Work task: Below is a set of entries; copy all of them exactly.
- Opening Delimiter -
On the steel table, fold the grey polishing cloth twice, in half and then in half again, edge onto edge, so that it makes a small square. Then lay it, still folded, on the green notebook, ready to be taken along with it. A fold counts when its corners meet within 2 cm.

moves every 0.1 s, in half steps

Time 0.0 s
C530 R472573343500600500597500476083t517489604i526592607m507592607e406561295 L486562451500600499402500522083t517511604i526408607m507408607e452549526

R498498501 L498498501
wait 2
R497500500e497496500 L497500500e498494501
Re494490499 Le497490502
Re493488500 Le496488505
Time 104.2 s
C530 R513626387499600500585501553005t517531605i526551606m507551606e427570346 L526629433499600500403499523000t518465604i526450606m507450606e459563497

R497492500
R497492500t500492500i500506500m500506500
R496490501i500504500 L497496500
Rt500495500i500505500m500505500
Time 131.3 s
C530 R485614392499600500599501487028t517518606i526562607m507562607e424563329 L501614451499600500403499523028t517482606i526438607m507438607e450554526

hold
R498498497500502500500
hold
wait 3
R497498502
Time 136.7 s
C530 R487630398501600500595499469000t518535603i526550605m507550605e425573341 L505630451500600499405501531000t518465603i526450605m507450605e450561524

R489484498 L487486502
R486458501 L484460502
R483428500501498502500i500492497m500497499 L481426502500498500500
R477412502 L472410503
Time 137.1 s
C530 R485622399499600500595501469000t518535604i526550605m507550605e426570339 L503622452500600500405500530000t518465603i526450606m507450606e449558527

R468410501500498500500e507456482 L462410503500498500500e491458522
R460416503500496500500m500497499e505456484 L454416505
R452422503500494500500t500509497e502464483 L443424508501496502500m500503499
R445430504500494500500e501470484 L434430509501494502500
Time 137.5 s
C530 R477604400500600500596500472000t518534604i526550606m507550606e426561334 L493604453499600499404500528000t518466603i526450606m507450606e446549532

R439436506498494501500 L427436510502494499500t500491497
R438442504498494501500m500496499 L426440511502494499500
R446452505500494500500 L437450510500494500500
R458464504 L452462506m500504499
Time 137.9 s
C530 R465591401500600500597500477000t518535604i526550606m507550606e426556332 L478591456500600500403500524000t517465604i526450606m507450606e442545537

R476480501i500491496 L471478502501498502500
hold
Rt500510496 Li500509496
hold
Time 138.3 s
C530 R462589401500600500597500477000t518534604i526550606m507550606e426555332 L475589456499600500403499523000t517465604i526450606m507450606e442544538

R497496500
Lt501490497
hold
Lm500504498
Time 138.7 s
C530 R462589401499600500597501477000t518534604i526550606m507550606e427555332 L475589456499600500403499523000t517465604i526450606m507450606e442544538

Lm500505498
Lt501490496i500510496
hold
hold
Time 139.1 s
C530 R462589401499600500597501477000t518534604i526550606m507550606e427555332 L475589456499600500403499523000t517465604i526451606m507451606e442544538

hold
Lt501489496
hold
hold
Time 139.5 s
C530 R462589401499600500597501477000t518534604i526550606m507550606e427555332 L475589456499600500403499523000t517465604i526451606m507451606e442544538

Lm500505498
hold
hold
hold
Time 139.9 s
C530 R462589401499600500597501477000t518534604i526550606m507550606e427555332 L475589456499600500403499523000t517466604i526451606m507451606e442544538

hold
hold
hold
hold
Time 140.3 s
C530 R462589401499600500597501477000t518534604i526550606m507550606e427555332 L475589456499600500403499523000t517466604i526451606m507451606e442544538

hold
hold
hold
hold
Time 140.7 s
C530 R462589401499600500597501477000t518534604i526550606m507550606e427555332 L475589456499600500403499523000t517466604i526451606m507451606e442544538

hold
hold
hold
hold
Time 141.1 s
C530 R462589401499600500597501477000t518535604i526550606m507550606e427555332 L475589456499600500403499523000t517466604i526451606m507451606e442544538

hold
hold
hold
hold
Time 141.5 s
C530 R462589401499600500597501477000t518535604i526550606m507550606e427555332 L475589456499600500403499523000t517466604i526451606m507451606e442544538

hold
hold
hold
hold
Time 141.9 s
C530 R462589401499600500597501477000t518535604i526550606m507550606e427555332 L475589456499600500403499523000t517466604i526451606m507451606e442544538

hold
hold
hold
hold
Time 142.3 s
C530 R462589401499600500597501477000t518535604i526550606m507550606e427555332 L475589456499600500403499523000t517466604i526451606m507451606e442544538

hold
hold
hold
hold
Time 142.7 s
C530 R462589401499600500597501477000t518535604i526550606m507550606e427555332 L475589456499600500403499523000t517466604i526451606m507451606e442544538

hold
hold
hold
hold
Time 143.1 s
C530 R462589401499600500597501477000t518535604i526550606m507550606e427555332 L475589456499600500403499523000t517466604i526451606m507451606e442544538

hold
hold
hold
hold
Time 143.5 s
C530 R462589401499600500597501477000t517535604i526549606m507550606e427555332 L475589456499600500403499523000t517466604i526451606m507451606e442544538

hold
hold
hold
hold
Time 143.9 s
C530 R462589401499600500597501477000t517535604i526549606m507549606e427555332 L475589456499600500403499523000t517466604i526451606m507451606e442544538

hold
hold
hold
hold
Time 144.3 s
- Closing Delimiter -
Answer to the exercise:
On the steel table, fold the grey polishing cloth twice, in half and then in half again, edge onto edge, so that it makes a small square. Then lay it, still folded, on the green notebook, ready to be taken along with it. A fold counts when its corners meet within 2 cm.

moves every 0.1 s, in half steps

Time 0.0 s
C530 R472573343500600500597500476083t517489604i526592607m507592607e406561295 L486562451500600499402500522083t517511604i526408607m507408607e452549526

R498498501 L498498501
wait 2
R497500500e497496500 L497500500e498494501
Re494490499 Le497490502
Re493488500 Le496488505
Time 104.2 s
C530 R513626387499600500585501553005t517531605i526551606m507551606e427570346 L526629433499600500403499523000t518465604i526450606m507450606e459563497

R497492500
R497492500t500492500i500506500m500506500
R496490501i500504500 L497496500
Rt500495500i500505500m500505500
Time 131.3 s
C530 R485614392499600500599501487028t517518606i526562607m507562607e424563329 L501614451499600500403499523028t517482606i526438607m507438607e450554526

hold
R498498497500502500500
hold
wait 3
R497498502
Time 136.7 s
C530 R487630398501600500595499469000t518535603i526550605m507550605e425573341 L505630451500600499405501531000t518465603i526450605m507450605e450561524

R489484498 L487486502
R486458501 L484460502
R483428500501498502500i500492497m500497499 L481426502500498500500
R477412502 L472410503
Time 137.1 s
C530 R485622399499600500595501469000t518535604i526550605m507550605e426570339 L503622452500600500405500530000t518465603i526450606m507450606e449558527

R468410501500498500500e507456482 L462410503500498500500e491458522
R460416503500496500500m500497499e505456484 L454416505
R452422503500494500500t500509497e502464483 L443424508501496502500m500503499
R445430504500494500500e501470484 L434430509501494502500
Time 137.5 s
C530 R477604400500600500596500472000t518534604i526550606m507550606e426561334 L493604453499600499404500528000t518466603i526450606m507450606e446549532

R439436506498494501500 L427436510502494499500t500491497
R438442504498494501500m500496499 L426440511502494499500
R446452505500494500500 L437450510500494500500
R458464504 L452462506m500504499
Time 137.9 s
C530 R465591401500600500597500477000t518535604i526550606m507550606e426556332 L478591456500600500403500524000t517465604i526450606m507450606e442545537

R476480501i500491496 L471478502501498502500
hold
Rt500510496 Li500509496
hold
Time 138.3 s
C530 R462589401500600500597500477000t518534604i526550606m507550606e426555332 L475589456499600500403499523000t517465604i526450606m507450606e442544538

R497496500
Lt501490497
hold
Lm500504498
Time 138.7 s
C530 R462589401499600500597501477000t518534604i526550606m507550606e427555332 L475589456499600500403499523000t517465604i526450606m507450606e442544538

Lm500505498
Lt501490496i500510496
hold
hold
Time 139.1 s
C530 R462589401499600500597501477000t518534604i526550606m507550606e427555332 L475589456499600500403499523000t517465604i526451606m507451606e442544538

hold
Lt501489496
hold
hold
Time 139.5 s
C530 R462589401499600500597501477000t518534604i526550606m507550606e427555332 L475589456499600500403499523000t517465604i526451606m507451606e442544538

Lm500505498
hold
hold
hold
Time 139.9 s
C530 R462589401499600500597501477000t518534604i526550606m507550606e427555332 L475589456499600500403499523000t517466604i526451606m507451606e442544538

hold
hold
hold
hold
Time 140.3 s
C530 R462589401499600500597501477000t518534604i526550606m507550606e427555332 L475589456499600500403499523000t517466604i526451606m507451606e442544538

hold
hold
hold
hold
Time 140.7 s
C530 R462589401499600500597501477000t518534604i526550606m507550606e427555332 L475589456499600500403499523000t517466604i526451606m507451606e442544538

hold
hold
hold
hold
Time 141.1 s
C530 R462589401499600500597501477000t518535604i526550606m507550606e427555332 L475589456499600500403499523000t517466604i526451606m507451606e442544538

hold
hold
hold
hold
Time 141.5 s
C530 R462589401499600500597501477000t518535604i526550606m507550606e427555332 L475589456499600500403499523000t517466604i526451606m507451606e442544538

hold
hold
hold
hold
Time 141.9 s
C530 R462589401499600500597501477000t518535604i526550606m507550606e427555332 L475589456499600500403499523000t517466604i526451606m507451606e442544538

hold
hold
hold
hold
Time 142.3 s
C530 R462589401499600500597501477000t518535604i526550606m507550606e427555332 L475589456499600500403499523000t517466604i526451606m507451606e442544538

hold
hold
hold
hold
Time 142.7 s
C530 R462589401499600500597501477000t518535604i526550606m507550606e427555332 L475589456499600500403499523000t517466604i526451606m507451606e442544538

hold
hold
hold
hold
Time 143.1 s
C530 R462589401499600500597501477000t518535604i526550606m507550606e427555332 L475589456499600500403499523000t517466604i526451606m507451606e442544538

hold
hold
hold
hold
Time 143.5 s
C530 R462589401499600500597501477000t517535604i526549606m507550606e427555332 L475589456499600500403499523000t517466604i526451606m507451606e442544538

hold
hold
hold
hold
Time 143.9 s
C530 R462589401499600500597501477000t517535604i526549606m507549606e427555332 L475589456499600500403499523000t517466604i526451606m507451606e442544538

hold
hold
hold
hold
Time 144.3 s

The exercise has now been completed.